The night before we came home, we stayed with my brother and his family in Pennsylvania; and in the middle of the night, I awoke with a strong "cramp," as I described it to Jeff at the time. The next morning, I used the word "contraction" when referring to it; and he said, "You said it was a CRAMP." Welllll...cramp...contraction...it's all really the same thing! Fortunately, I didn't have any more so there was no concern about pre-term labor; but man, oh man, it hurt--bad enough to make me rethink my desire for natural childbirth! :) I'm such a wimp--one bad contraction, and I'm ready for an epidural. That's why my birth plan is simple: stay at home as long as possible until I'm nearly full dilated (without mentioning to my parents that I'm actually in labor because they'll MAKE me go to the hospital!)....show up at the hospital and hopefully begin pushing soon after...throw myself into the arms and advice of the midwife and Jeff and do exactly what they tell me so I can survive because I know that at that stage, I'll be thinking (and probably saying), "I can't do this! I'm gonna die! In fact, let me die!" :) This was pretty much what happened during my labor with David...
My birth plan with Josiah was much more elaborate: I wanted to listen to my own music (CDs I had carefully selected weeks in advance), use a birthing ball, walk around as long as possible, avoid an episiotomy, have my back massaged with a wooden thing-y we brought, etc. As it turned out, almost all the items I thought I would use never even made it into the hospital from the car...and after I got all checked in to the hospital and decked out in regal hospital apparel, I tried to walk and barely made it to the doorway of my room before I decided I'd had enough. The thing that REALLY worked for me was a rocking chair; but when pushing was prolonged (and the epidural I had gotten at 9 and 1/2 centimeters dilated wore off), I was ready for them to cut me open any way they needed to: episiotomy, C-section, anything...and when time came for delivery and the doctor hadn't shown up, I was ready for the nurse--or Jeff--or the janitor--or the parking attendant--to catch the baby. The birth plan definitely went out the window! :)
On a more serious note, I'm really hitting the stage of pregnancy where I feel slightly selfish: completely enjoying the fact that I, and no other, have the privilege of carrying this child, feeling his movements, being his source of nourishment, having my entire being linked with his so literally that nothing divides us.
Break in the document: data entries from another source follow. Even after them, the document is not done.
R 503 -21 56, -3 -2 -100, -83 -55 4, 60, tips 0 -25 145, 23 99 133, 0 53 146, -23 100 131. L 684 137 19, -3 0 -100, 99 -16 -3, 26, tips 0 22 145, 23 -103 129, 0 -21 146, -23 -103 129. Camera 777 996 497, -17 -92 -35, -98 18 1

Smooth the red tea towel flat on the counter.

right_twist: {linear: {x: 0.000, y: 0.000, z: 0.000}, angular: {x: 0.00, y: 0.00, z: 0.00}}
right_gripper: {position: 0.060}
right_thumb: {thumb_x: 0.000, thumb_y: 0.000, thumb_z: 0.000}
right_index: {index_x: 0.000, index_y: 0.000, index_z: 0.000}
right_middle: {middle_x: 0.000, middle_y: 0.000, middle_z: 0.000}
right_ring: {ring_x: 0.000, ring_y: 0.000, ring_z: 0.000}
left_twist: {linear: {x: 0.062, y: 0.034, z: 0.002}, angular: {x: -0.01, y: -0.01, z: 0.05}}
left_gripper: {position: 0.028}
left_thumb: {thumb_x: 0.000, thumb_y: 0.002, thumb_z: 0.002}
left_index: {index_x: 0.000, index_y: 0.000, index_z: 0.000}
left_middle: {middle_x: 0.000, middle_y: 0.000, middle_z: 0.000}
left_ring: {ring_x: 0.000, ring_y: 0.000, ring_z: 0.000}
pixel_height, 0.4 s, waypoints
I know after the birth, that will change...and I'll actually be glad that it changes! "Here, YOU take the baby and change his diaper. YOU soothe him when he awakes at night. YOU feed him this bottle of pumped milk." But for now, he's mine. And although I rejoice that Jeff is so involved and gets to feel Baby's movements, I also relish the fact that this Baby is MINE. I'm so enjoying this time that I feel like it's moving much too fast, and I wish I had more than three months left of this pregnancy. I'm not eager for Baby to be born because I don't want to lose that closeness. Around the beginning of January, you may politely remind me of this blog entry--and hide your grins, please, as I tell you then how I can't wait for labor to begin because I'm sick and tired of being pregnant. :) But for this stage, I'm eating it up...loving life...loving being a pregnant woman...loving my precious little son.
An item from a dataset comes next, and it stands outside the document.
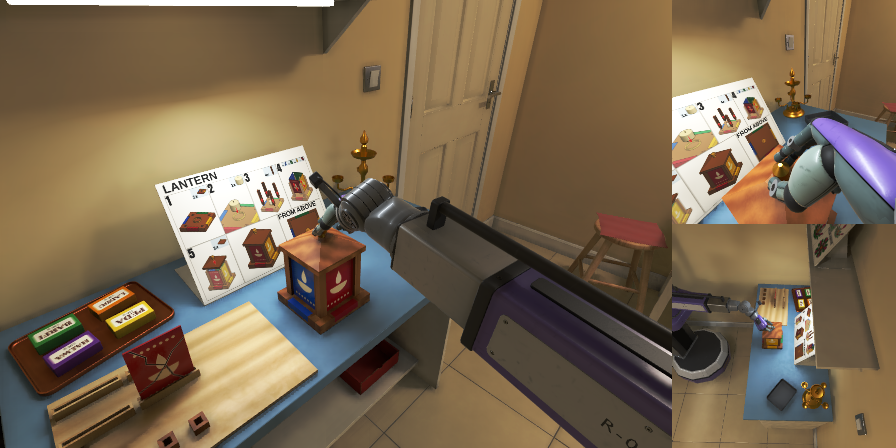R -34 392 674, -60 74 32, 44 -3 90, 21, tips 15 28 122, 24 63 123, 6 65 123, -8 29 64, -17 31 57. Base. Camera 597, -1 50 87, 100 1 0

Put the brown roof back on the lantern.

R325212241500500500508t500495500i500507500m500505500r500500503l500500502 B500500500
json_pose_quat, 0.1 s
~ the skinny pic (in our hotel room at Niagara Falls)
~ the--what shall we say?--not-so-skinny pic! (a few feet from Niagara Falls)...it was unfair of me to post a picture yesterday of my mother-in-law in her raincoat at the Falls, and not similarly share one of myself :)...I really think I look like an elephant in this pic! :)
~ the--what shall we say?--not-so-skinny pic! (a few feet from Niagara Falls)...it was unfair of me to post a picture yesterday of my mother-in-law in her raincoat at the Falls, and not similarly share one of myself :)...I really think I look like an elephant in this pic! :)
4 comments:
Natural childbirth, honey lemme tell ya, you are BRAVE! I have to admit it is amazing to see the two different sizes if your belly in the photos. That raincoat really makes a difference ;) I'm going to have to start paying more attention to what I wear!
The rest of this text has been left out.